[AMDGPU] Partial revert for the ba447bae7448435c9986eece0811da1423972fdd "Divergence driven ISel. Assign register class for cross block values according to the divergence." that discovered the design flaw leading to several issues that required to be solved before. This change reverts AMDGPU specific changes and keeps common part unaffected. llvm-svn: 362749

commit: 37bd9bd13750a368c0468f0768f29edc37dc540a [log] [tgz]
author: Alexander Timofeev <Alexander.Timofeev@amd.com> Thu Jun 06 21:13:02 2019 +0000
committer: Alexander Timofeev <Alexander.Timofeev@amd.com> Thu Jun 06 21:13:02 2019 +0000
tree: a1389c1689b8a5bd10f976aa66e541bb47ea255f
parent: 169fc2b0209d5574fca0927a707706ea2d5f5a09 [diff] [blame]
diff --git a/llvm/lib/Target/AMDGPU/SIFixSGPRCopies.cpp b/llvm/lib/Target/AMDGPU/SIFixSGPRCopies.cpp
index fb151b4..cc16d93 100644
--- a/llvm/lib/Target/AMDGPU/SIFixSGPRCopies.cpp
+++ b/llvm/lib/Target/AMDGPU/SIFixSGPRCopies.cpp

@@ -302,6 +302,52 @@
   return true;
 }
 
+static bool phiHasVGPROperands(const MachineInstr &PHI,
+                               const MachineRegisterInfo &MRI,
+                               const SIRegisterInfo *TRI,
+                               const SIInstrInfo *TII) {
+  for (unsigned i = 1; i < PHI.getNumOperands(); i += 2) {
+    unsigned Reg = PHI.getOperand(i).getReg();
+    if (TRI->hasVGPRs(MRI.getRegClass(Reg)))
+      return true;
+  }
+  return false;
+}
+
+static bool phiHasBreakDef(const MachineInstr &PHI,
+                           const MachineRegisterInfo &MRI,
+                           SmallSet<unsigned, 8> &Visited) {
+  for (unsigned i = 1; i < PHI.getNumOperands(); i += 2) {
+    unsigned Reg = PHI.getOperand(i).getReg();
+    if (Visited.count(Reg))
+      continue;
+
+    Visited.insert(Reg);
+
+    MachineInstr *DefInstr = MRI.getVRegDef(Reg);
+    switch (DefInstr->getOpcode()) {
+    default:
+      break;
+    case AMDGPU::SI_IF_BREAK:
+      return true;
+    case AMDGPU::PHI:
+      if (phiHasBreakDef(*DefInstr, MRI, Visited))
+        return true;
+    }
+  }
+  return false;
+}
+
+static bool hasTerminatorThatModifiesExec(const MachineBasicBlock &MBB,
+                                          const TargetRegisterInfo &TRI) {
+  for (MachineBasicBlock::const_iterator I = MBB.getFirstTerminator(),
+       E = MBB.end(); I != E; ++I) {
+    if (I->modifiesRegister(AMDGPU::EXEC, &TRI))
+      return true;
+  }
+  return false;
+}
+
 static bool isSafeToFoldImmIntoCopy(const MachineInstr *Copy,
                                     const MachineInstr *MoveImm,
                                     const SIInstrInfo *TII,
@@ -363,6 +409,12 @@
   return false;
 }
 
+static bool predsHasDivergentTerminator(MachineBasicBlock *MBB,
+                                        const TargetRegisterInfo *TRI) {
+  return searchPredecessors(MBB, nullptr, [TRI](MachineBasicBlock *MBB) {
+           return hasTerminatorThatModifiesExec(*MBB, *TRI); });
+}
+
 // Checks if there is potential path From instruction To instruction.

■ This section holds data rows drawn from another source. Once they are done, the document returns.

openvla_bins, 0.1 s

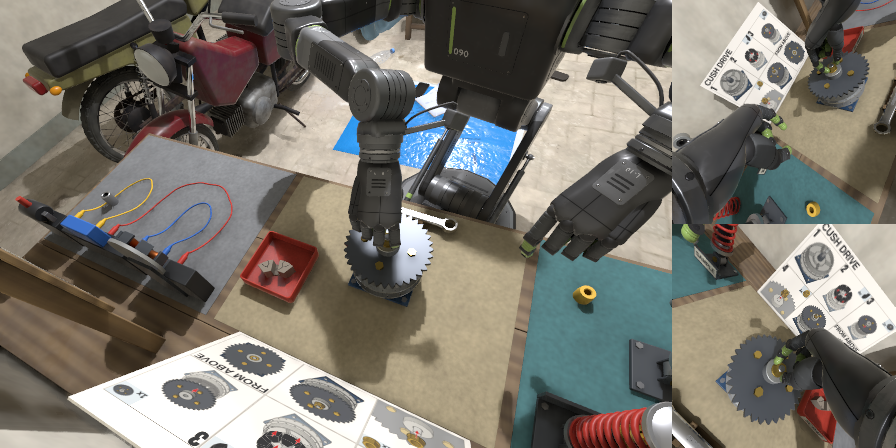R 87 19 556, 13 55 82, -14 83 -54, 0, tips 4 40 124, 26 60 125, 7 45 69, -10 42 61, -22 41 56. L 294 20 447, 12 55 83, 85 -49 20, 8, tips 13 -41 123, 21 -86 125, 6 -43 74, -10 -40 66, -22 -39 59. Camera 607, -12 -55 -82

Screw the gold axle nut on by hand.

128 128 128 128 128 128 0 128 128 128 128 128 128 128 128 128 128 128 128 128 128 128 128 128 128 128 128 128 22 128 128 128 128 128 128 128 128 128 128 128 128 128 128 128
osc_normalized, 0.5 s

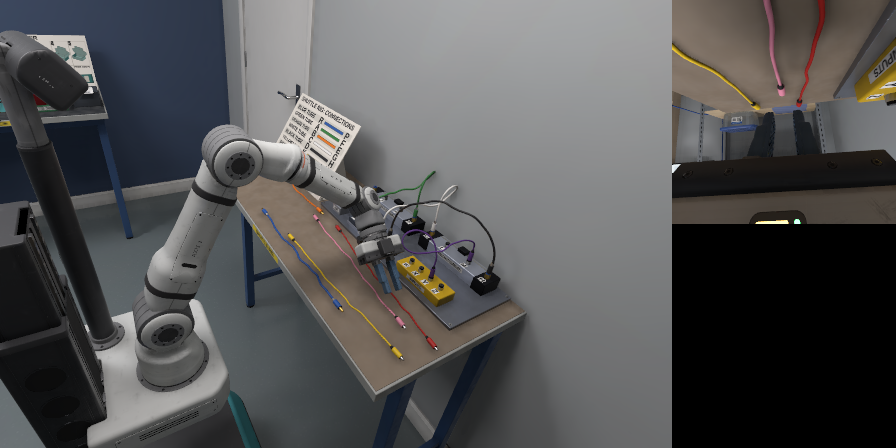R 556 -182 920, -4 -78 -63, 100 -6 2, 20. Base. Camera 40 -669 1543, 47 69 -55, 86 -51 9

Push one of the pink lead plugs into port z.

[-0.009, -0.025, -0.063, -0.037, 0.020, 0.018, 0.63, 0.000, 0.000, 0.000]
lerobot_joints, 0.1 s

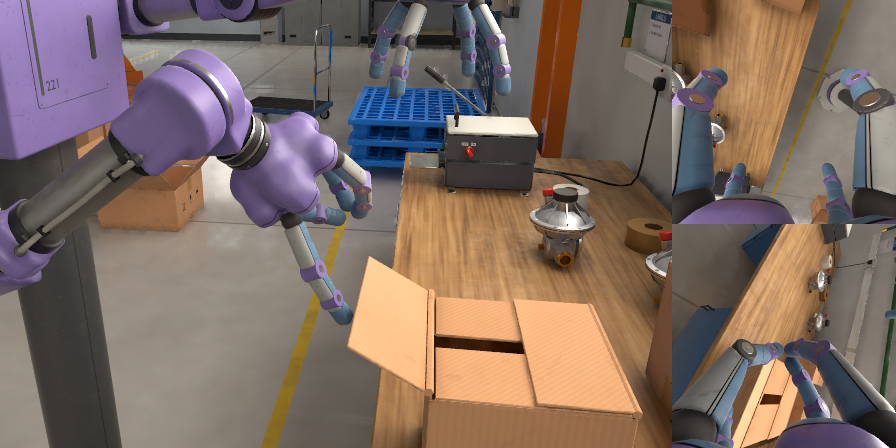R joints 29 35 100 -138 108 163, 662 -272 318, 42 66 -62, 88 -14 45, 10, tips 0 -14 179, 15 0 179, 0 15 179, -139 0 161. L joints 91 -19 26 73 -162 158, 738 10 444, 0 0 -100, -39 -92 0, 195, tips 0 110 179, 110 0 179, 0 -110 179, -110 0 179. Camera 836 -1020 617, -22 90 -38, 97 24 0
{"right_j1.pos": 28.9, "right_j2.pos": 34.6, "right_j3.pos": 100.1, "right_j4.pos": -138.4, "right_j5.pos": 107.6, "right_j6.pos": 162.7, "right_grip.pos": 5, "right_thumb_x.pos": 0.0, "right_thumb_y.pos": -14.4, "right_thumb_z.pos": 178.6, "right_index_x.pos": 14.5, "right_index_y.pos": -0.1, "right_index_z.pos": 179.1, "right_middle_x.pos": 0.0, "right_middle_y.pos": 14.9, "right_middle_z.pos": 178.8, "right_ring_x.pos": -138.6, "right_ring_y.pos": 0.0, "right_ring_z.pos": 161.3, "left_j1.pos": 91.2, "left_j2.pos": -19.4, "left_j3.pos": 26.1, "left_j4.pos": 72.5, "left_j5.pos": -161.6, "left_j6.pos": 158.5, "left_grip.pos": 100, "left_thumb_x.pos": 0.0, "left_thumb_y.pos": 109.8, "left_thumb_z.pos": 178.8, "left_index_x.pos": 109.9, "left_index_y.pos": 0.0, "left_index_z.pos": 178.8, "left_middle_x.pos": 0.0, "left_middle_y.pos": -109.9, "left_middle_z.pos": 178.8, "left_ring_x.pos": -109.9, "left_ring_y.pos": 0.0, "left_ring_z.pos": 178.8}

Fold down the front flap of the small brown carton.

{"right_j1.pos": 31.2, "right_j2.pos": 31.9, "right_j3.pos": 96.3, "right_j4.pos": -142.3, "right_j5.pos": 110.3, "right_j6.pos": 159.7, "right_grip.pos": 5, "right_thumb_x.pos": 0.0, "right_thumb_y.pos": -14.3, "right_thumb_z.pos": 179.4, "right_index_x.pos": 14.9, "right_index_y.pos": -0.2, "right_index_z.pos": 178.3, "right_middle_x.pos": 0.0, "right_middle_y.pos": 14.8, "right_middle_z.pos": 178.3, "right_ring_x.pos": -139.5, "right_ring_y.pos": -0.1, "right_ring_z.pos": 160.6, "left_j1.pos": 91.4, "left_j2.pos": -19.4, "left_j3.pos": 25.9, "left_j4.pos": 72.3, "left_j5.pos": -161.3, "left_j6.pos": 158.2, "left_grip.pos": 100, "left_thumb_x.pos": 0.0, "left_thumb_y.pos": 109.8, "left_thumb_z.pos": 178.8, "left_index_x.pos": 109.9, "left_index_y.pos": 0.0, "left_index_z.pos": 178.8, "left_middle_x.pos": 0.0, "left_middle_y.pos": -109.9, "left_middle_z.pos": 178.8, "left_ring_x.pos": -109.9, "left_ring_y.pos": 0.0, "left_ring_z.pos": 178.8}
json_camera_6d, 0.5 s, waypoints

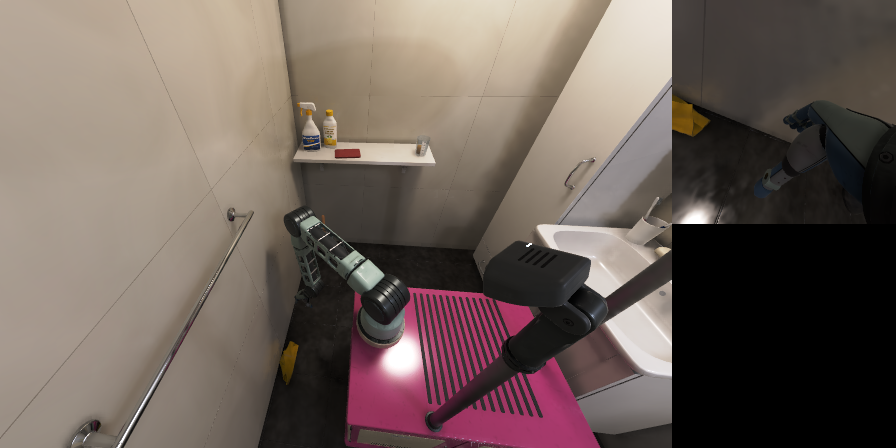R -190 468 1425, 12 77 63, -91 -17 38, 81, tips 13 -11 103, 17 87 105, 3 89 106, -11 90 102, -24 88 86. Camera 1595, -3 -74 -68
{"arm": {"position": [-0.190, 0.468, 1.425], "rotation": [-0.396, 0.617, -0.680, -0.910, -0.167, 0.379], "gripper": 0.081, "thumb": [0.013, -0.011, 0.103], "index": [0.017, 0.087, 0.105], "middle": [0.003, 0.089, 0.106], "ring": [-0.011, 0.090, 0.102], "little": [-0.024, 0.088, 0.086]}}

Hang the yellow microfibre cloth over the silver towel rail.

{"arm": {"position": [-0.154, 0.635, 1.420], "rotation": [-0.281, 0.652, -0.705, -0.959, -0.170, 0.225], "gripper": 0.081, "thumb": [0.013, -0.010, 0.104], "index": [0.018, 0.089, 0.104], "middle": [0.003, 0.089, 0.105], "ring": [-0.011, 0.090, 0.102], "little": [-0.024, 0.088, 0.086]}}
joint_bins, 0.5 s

 // If CutOff is specified and it sits in between of that path we ignore
 // a higher portion of the path and report it is not reachable.
@@ -569,77 +621,62 @@
         break;
       }
       case AMDGPU::PHI: {
-        unsigned hasVGPRUses = 0;
-        SetVector<const MachineInstr *> worklist;
-        worklist.insert(&MI);
-        while (!worklist.empty()) {
-          const MachineInstr *Instr = worklist.pop_back_val();
-          unsigned Reg = Instr->getOperand(0).getReg();
-          for (const auto &Use : MRI.use_operands(Reg)) {
-            const MachineInstr *UseMI = Use.getParent();
-            if (UseMI->isCopy() || UseMI->isRegSequence()) {
-              if (UseMI->isCopy() &&
-                  TRI->isPhysicalRegister(UseMI->getOperand(0).getReg()) &&
-                  !TRI->isSGPRReg(MRI, UseMI->getOperand(0).getReg())) {
-                hasVGPRUses++;
-              }
-              worklist.insert(UseMI);
-              continue;
-            }
+        unsigned Reg = MI.getOperand(0).getReg();
+        if (!TRI->isSGPRClass(MRI.getRegClass(Reg)))
+          break;
 
-            if (UseMI->isPHI()) {
-              const TargetRegisterClass *UseRC = MRI.getRegClass(Use.getReg());
-              if (!TRI->isSGPRReg(MRI, Use.getReg()) &&
-                  UseRC != &AMDGPU::VReg_1RegClass)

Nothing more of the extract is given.